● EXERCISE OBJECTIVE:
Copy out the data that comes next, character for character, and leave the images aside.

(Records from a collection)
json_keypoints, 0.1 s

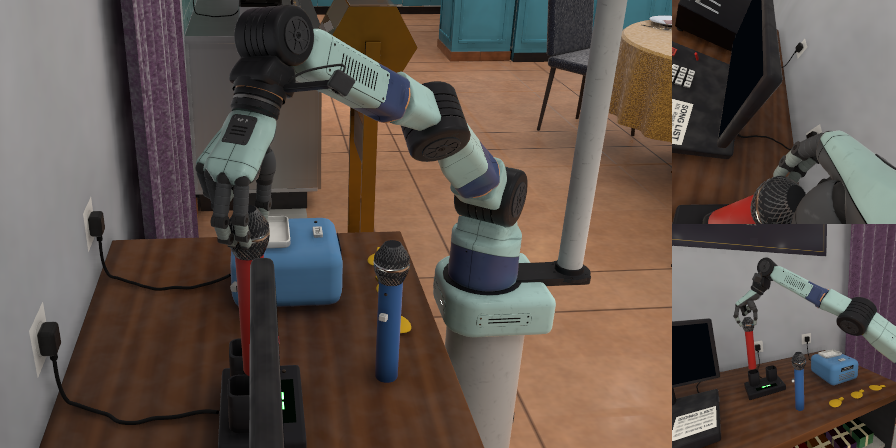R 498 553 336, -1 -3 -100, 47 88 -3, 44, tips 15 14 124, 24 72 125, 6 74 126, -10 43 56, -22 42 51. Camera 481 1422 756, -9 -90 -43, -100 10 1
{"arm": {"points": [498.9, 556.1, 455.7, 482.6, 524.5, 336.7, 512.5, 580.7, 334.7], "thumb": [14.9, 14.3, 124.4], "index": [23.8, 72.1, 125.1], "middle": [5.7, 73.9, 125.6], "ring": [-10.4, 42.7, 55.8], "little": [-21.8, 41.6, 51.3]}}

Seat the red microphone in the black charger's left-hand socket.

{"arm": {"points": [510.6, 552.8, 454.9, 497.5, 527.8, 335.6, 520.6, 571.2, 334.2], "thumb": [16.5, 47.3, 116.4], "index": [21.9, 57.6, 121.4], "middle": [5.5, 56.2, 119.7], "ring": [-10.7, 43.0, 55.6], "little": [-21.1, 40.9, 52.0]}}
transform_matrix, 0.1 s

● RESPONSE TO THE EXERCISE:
json_keypoints, 0.1 s

R 498 553 336, -1 -3 -100, 47 88 -3, 44, tips 15 14 124, 24 72 125, 6 74 126, -10 43 56, -22 42 51. Camera 481 1422 756, -9 -90 -43, -100 10 1
{"arm": {"points": [498.9, 556.1, 455.7, 482.6, 524.5, 336.7, 512.5, 580.7, 334.7], "thumb": [14.9, 14.3, 124.4], "index": [23.8, 72.1, 125.1], "middle": [5.7, 73.9, 125.6], "ring": [-10.4, 42.7, 55.8], "little": [-21.8, 41.6, 51.3]}}

Seat the red microphone in the black charger's left-hand socket.

{"arm": {"points": [510.6, 552.8, 454.9, 497.5, 527.8, 335.6, 520.6, 571.2, 334.2], "thumb": [16.5, 47.3, 116.4], "index": [21.9, 57.6, 121.4], "middle": [5.5, 56.2, 119.7], "ring": [-10.7, 43.0, 55.6], "little": [-21.1, 40.9, 52.0]}}
transform_matrix, 0.1 s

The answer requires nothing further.